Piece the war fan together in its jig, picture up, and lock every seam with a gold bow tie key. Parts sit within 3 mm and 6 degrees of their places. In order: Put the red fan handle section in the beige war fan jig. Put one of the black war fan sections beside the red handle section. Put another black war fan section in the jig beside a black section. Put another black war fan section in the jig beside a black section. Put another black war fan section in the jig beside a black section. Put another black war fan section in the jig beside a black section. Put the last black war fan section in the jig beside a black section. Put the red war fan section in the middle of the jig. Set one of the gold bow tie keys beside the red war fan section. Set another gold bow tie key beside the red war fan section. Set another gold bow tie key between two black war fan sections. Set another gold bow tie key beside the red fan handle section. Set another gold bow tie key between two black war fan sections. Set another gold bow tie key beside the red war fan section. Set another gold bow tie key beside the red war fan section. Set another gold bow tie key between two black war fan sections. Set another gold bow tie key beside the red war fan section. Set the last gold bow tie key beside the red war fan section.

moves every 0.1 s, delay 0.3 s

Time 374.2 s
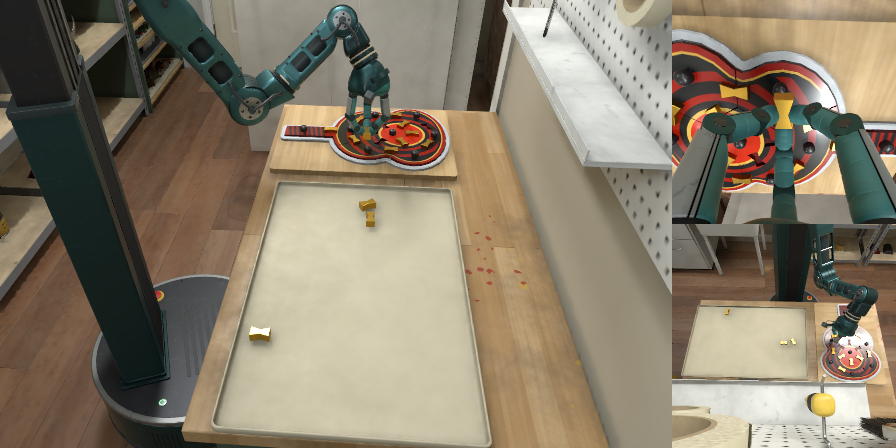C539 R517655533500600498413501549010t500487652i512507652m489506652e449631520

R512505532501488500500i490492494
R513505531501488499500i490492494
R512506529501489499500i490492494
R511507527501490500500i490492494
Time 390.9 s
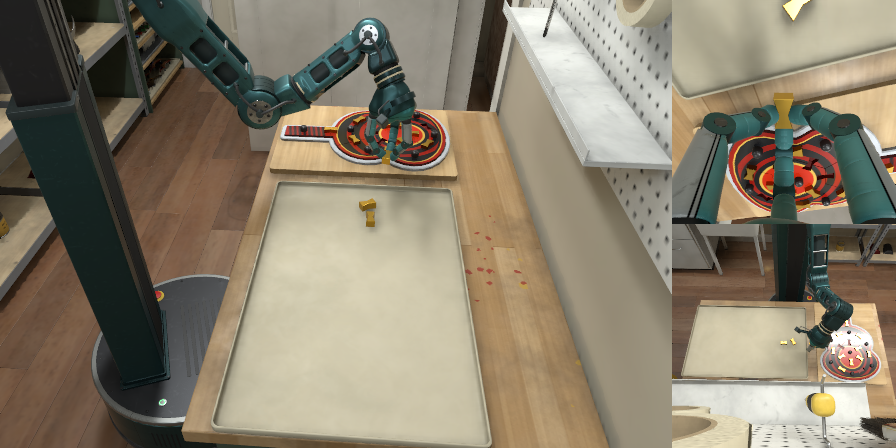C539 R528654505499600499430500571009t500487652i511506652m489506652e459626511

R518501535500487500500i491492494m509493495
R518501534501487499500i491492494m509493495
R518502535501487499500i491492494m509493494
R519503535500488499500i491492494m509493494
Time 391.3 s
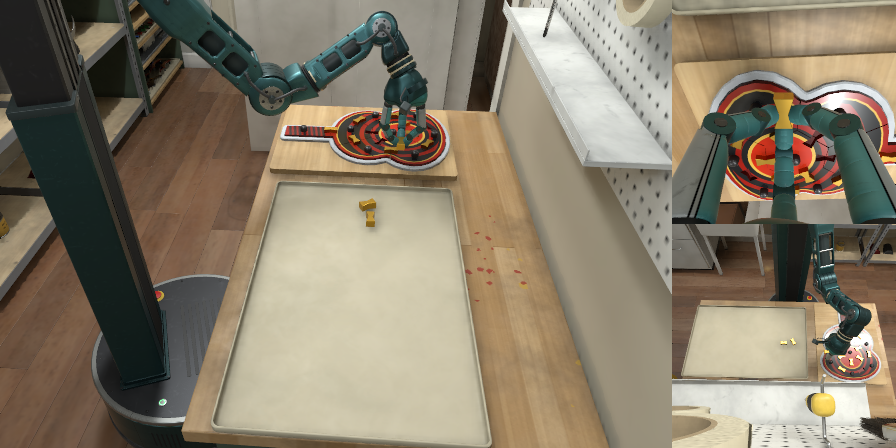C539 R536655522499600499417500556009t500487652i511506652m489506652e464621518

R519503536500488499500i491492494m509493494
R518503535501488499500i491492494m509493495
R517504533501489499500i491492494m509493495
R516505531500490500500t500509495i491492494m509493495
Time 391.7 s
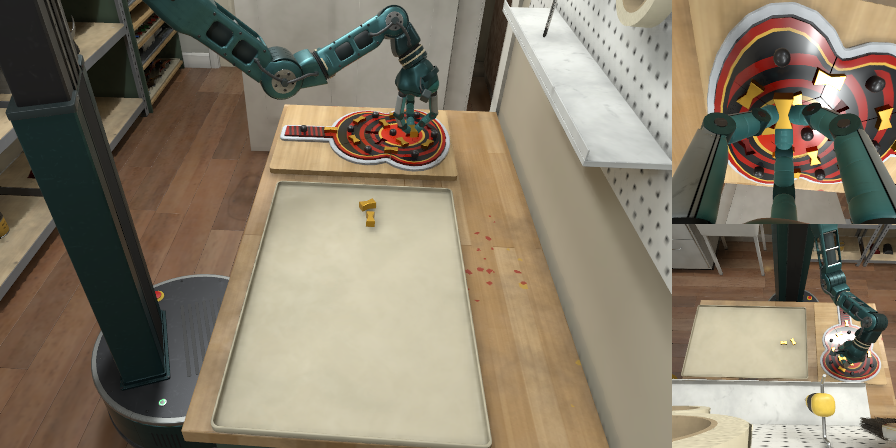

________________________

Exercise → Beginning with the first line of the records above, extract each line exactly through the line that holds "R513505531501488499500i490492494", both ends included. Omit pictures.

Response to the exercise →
Piece the war fan together in its jig, picture up, and lock every seam with a gold bow tie key. Parts sit within 3 mm and 6 degrees of their places. In order: Put the red fan handle section in the beige war fan jig. Put one of the black war fan sections beside the red handle section. Put another black war fan section in the jig beside a black section. Put another black war fan section in the jig beside a black section. Put another black war fan section in the jig beside a black section. Put another black war fan section in the jig beside a black section. Put the last black war fan section in the jig beside a black section. Put the red war fan section in the middle of the jig. Set one of the gold bow tie keys beside the red war fan section. Set another gold bow tie key beside the red war fan section. Set another gold bow tie key between two black war fan sections. Set another gold bow tie key beside the red fan handle section. Set another gold bow tie key between two black war fan sections. Set another gold bow tie key beside the red war fan section. Set another gold bow tie key beside the red war fan section. Set another gold bow tie key between two black war fan sections. Set another gold bow tie key beside the red war fan section. Set the last gold bow tie key beside the red war fan section.

moves every 0.1 s, delay 0.3 s

Time 374.2 s
C539 R517655533500600498413501549010t500487652i512507652m489506652e449631520

R512505532501488500500i490492494
R513505531501488499500i490492494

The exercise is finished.